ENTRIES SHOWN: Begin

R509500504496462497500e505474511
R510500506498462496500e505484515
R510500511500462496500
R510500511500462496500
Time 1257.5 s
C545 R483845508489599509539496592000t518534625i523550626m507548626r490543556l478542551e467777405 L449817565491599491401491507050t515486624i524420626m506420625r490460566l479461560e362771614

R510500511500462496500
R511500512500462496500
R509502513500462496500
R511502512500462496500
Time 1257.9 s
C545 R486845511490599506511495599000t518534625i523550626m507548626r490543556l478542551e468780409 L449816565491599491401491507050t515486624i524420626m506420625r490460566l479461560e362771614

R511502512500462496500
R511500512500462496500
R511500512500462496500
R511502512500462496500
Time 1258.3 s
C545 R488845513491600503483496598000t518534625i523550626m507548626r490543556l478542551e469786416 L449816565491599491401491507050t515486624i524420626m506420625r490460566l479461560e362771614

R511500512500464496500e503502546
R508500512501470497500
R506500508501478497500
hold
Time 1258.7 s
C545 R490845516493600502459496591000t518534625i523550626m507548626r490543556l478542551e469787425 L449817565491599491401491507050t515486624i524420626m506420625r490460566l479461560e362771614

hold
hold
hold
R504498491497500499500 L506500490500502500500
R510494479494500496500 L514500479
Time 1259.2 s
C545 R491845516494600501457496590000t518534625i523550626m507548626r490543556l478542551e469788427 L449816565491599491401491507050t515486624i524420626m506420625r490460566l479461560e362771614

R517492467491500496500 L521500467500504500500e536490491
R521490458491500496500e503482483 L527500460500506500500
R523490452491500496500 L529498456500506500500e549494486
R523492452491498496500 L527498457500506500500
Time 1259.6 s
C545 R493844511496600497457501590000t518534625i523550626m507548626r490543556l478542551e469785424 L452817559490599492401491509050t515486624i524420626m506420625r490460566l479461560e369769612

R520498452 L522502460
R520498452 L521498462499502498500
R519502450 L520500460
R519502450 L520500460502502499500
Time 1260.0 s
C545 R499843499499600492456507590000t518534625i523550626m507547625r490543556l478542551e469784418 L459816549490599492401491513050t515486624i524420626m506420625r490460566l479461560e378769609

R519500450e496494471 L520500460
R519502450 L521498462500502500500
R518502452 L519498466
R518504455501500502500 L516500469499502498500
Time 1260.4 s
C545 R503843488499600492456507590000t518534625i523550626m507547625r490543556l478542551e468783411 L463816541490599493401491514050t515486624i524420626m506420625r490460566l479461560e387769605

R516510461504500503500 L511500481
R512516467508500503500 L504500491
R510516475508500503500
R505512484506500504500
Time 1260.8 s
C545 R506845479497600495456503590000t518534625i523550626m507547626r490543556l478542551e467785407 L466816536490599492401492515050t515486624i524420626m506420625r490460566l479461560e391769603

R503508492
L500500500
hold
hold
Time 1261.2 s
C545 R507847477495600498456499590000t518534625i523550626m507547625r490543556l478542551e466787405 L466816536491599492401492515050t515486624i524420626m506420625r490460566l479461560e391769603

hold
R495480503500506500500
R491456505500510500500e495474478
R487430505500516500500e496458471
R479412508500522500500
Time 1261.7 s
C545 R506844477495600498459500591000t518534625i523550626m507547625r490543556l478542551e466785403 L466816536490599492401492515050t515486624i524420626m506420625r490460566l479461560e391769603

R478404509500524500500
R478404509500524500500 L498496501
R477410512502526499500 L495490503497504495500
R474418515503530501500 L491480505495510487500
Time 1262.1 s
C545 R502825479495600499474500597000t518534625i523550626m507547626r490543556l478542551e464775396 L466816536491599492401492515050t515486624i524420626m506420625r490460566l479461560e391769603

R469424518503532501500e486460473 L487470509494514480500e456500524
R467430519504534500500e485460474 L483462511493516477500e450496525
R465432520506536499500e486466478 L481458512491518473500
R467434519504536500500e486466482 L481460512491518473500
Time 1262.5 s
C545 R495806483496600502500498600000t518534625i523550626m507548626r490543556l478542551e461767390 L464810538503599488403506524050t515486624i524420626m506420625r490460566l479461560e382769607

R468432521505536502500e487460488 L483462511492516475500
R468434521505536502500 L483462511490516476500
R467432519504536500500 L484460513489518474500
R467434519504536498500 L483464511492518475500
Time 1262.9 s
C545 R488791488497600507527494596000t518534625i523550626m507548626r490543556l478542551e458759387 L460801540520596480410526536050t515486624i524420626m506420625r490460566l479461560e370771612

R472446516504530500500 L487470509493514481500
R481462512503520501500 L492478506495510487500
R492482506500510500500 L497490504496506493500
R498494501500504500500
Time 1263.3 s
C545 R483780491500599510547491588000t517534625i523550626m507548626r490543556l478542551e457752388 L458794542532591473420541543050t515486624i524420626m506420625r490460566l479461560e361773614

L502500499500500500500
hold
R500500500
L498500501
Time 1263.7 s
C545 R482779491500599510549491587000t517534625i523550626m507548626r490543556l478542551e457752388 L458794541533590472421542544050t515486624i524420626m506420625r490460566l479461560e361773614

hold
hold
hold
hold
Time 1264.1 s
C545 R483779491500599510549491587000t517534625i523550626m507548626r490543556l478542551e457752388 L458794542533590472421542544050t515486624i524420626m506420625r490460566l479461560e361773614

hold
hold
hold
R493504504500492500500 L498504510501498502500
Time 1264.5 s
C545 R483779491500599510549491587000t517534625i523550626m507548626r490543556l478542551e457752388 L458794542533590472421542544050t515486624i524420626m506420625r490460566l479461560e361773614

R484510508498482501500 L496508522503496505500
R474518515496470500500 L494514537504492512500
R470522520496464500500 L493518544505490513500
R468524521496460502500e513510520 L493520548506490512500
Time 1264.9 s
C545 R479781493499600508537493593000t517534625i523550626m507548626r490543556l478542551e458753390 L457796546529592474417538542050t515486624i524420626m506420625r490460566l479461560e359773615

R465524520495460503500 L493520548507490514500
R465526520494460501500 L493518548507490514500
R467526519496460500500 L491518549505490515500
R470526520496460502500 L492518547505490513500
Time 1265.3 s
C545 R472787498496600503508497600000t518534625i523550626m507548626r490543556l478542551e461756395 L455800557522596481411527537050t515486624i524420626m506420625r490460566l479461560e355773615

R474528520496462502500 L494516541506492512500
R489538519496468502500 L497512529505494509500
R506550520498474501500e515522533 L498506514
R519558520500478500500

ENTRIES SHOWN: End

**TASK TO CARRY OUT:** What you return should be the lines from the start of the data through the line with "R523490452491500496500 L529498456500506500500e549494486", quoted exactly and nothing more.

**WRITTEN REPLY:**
R509500504496462497500e505474511
R510500506498462496500e505484515
R510500511500462496500
R510500511500462496500
Time 1257.5 s
C545 R483845508489599509539496592000t518534625i523550626m507548626r490543556l478542551e467777405 L449817565491599491401491507050t515486624i524420626m506420625r490460566l479461560e362771614

R510500511500462496500
R511500512500462496500
R509502513500462496500
R511502512500462496500
Time 1257.9 s
C545 R486845511490599506511495599000t518534625i523550626m507548626r490543556l478542551e468780409 L449816565491599491401491507050t515486624i524420626m506420625r490460566l479461560e362771614

R511502512500462496500
R511500512500462496500
R511500512500462496500
R511502512500462496500
Time 1258.3 s
C545 R488845513491600503483496598000t518534625i523550626m507548626r490543556l478542551e469786416 L449816565491599491401491507050t515486624i524420626m506420625r490460566l479461560e362771614

R511500512500464496500e503502546
R508500512501470497500
R506500508501478497500
hold
Time 1258.7 s
C545 R490845516493600502459496591000t518534625i523550626m507548626r490543556l478542551e469787425 L449817565491599491401491507050t515486624i524420626m506420625r490460566l479461560e362771614

hold
hold
hold
R504498491497500499500 L506500490500502500500
R510494479494500496500 L514500479
Time 1259.2 s
C545 R491845516494600501457496590000t518534625i523550626m507548626r490543556l478542551e469788427 L449816565491599491401491507050t515486624i524420626m506420625r490460566l479461560e362771614

R517492467491500496500 L521500467500504500500e536490491
R521490458491500496500e503482483 L527500460500506500500
R523490452491500496500 L529498456500506500500e549494486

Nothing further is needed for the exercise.